22 мая. Был у Горького. Он только что приехал из Москвы. По дороге к нему встретил Родэ — на извозчике. Тот помахал мне ручкой. Я подошел. Родэ показал мне бумагу, что для литераторов специально сюда приезжает комиссия (для обсуждения вопроса о пайках), и сказал: «Вы к Горькому? Не ходите. Устал Алексей Максимович!» Родэ, оберегающий Горького от меня! Я сказал, что авось Горький сам решит, хочет он меня видеть или нет, — и все же по дороге оробел. После Москвы Горький приезжает такой измученный. Я сел в садике насупротив. Сидела какая-то старуха в синих очках. Потом к ней подошли двое — старичок и женщина. — Ну, что? — спросила старуха. — Плохо! — сказал старичок. — Простоял весь день напрасно. (И он открыл футляр и показал серебряные ложки.) Никто не покупает. Все пришли на рынок с товарами, одни продавцы, а покупателей нет. Да и продуктов нет никаких.
Тут я узнал, что уже 20 м. шестого, и пошел к Горькому. Меня окликнул Шкловский, и мы пошли через кухню (парадный заперт). Вошли — Горький в прихожей говорит по телефону. Говорит и кашляет. Я ему: «Если вы очень устали, мы скажем все Валентине Михайловне (Ходасевич)». — Нет, уж лучше прямо (без улыбки). Идите. — (Нет уже его прежнего со мною кокетства, нет игры, нет милого «театра для себя», который бывает у Горького с новыми людьми, которых он хочет почему-то примагнитить.) Мы вошли, он, усталый, но бодрящийся, сел и стал слушать. Я сказал ему про инженера Денисова. — Это тот, что жену задушил? — Нет, другой, — и я рассказал все. — Ну что ж, отлично! — сказал он с полным равнодушием. Никакого интереса к Дому Искусств у него нет. Литераторы чужды ему совершенно. Немного оживился, когда Шкловский стал говорить ему о Всеволоде Иванове. — «Неужели у него штанов нет? Нужно будет достать… Нужно будет достать». Второе дело: мое письмо к Гржебину. По поводу плохо изданных книг. Я дал Горькому прочитать. Он читал по-горьковски, как он читает все: медленно, строка за строкой. Он никогда не пробегает писем, не ищет главного, пропуская второстепенное, а читает добросовестно, по-стариковски, в очках. Кончил и сказал равнодушно: «Ну что ж, устраивайте коллегию: вы, Лернер и Ходасевич. Чего же лучше». Но я видел, что лично ему все равно. Он охладел и к Гржебину. Это уже третье охлаждение Горького. Я помню его влюбленность в Тихонова. На первом месте у него был Тихонов и Тихонов. Без Тихонова он не дышал. Во всякое дело, куда его приглашали, звал Тихонова. Потом его потянуло к более толстому — Гржебину. За Гржебина он был готов умереть. И вот теперь еще более толстый Родэ. Но как он утомлен: хрипит. Мы ушли — он не задерживал. Мы пришли в Дом Искусств. Вечер Ходасевича. Народу 42 человека — каких-то замухрышных. Ходасевич убежал на кухню: — Я не буду читать. Не желаю я читать в пустом зале. — Насилу я его уломал.

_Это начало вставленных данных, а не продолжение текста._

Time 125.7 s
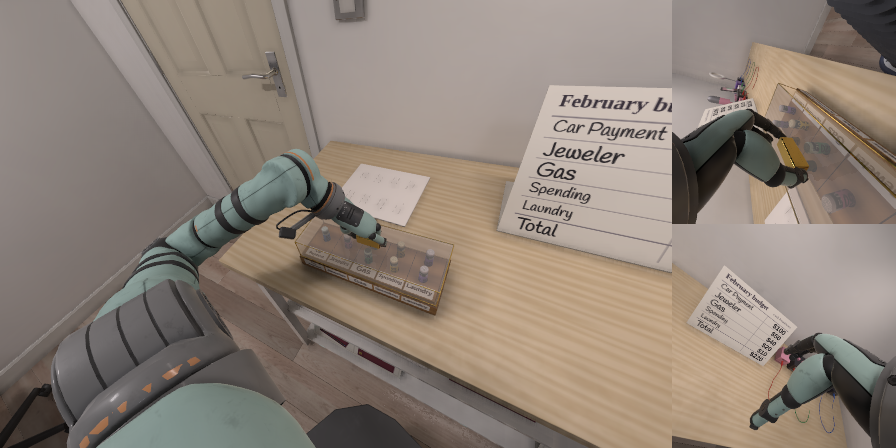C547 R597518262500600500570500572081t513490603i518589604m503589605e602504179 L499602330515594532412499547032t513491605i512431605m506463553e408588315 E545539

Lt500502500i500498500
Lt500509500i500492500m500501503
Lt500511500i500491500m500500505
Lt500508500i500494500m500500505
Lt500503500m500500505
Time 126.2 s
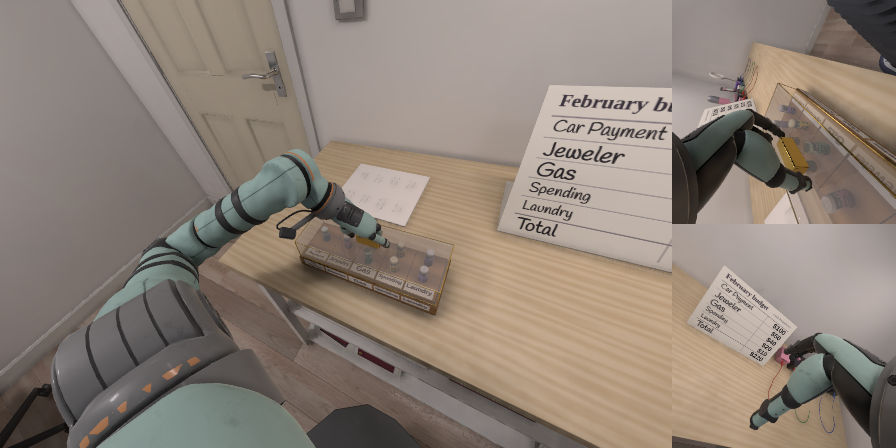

24 мая. Вчера в Доме Искусств увидел Гумилева с какой-то бледной и запуганной женщиной. Оказалось, что это его жена Анна Николаевна, урожд. Энгельгардт, дочь того забавного нововременского историка литературы, который прославился своими плагиатами. Гумилев обращается с ней деспотически. Молодую хорошенькую женщину отправил с ребенком в Бежецк — в заточение, а сам здесь процветал и блаженствовал. Она там зачахла, поблекла, он выписал ее сюда и приказал ей отдать девочку в приют в Парголово. Она — из безотчетного страха перед ним — подчинилась. Ей 23 года, а она какая-то облезлая; я встретил их обоих в библиотеке. Пугливо поглядывая на Гумилева, она говорила: — Не правда ли, девочке там будет хорошо? Даже лучше, чем дома? Ей там позволили брать с собой в постель хлеб… У нее есть такая дурная привычка: брать с собой в постель хлеб… очень дурная привычка… потом, там воздух… а я буду приезжать… Не правда ли, Коля, я буду к ней приезжать…

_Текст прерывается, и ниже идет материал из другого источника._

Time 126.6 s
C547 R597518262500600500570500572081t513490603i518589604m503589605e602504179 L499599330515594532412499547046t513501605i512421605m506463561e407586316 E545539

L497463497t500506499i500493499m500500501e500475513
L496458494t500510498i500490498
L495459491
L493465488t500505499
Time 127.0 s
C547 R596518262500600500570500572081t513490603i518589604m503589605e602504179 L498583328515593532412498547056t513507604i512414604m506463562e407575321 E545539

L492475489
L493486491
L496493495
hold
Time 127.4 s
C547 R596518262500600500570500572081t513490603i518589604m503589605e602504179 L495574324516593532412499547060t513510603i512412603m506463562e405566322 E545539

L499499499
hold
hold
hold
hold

Вчера вечером в Доме Искусств был вечер «Сегодня», с участием Ремизова, Замятина — и молодых: Никитина, Лунца и Зощенко. Замятин в деревне — не приехал. Зощенко — темный, больной, милый, слабый, вышел на кафедру (т. е. сел за столик) и своим еле слышным голосом прочитал «Старуху Врангель» — с гоголевскими интонациями, в духе раннего Достоевского. Современности не было никакой — но очень приятно. Отношение к слову — фонетическое.
Для актеров такие рассказы — благодать. «Не для цели торговли, а для цели матери» — очень понравилось Ремизову, который даже толконул меня в бок. Жаль, что Зощенко такой умирающий: у него как будто порвано все внутри. Ему трудно ходить, трудно говорить: порок сердца и начало чахотки. Вышел Никитин: бездарь. Длинно, претенциозно, под Замятина, без изюминки. Но публика аплодировала и ему.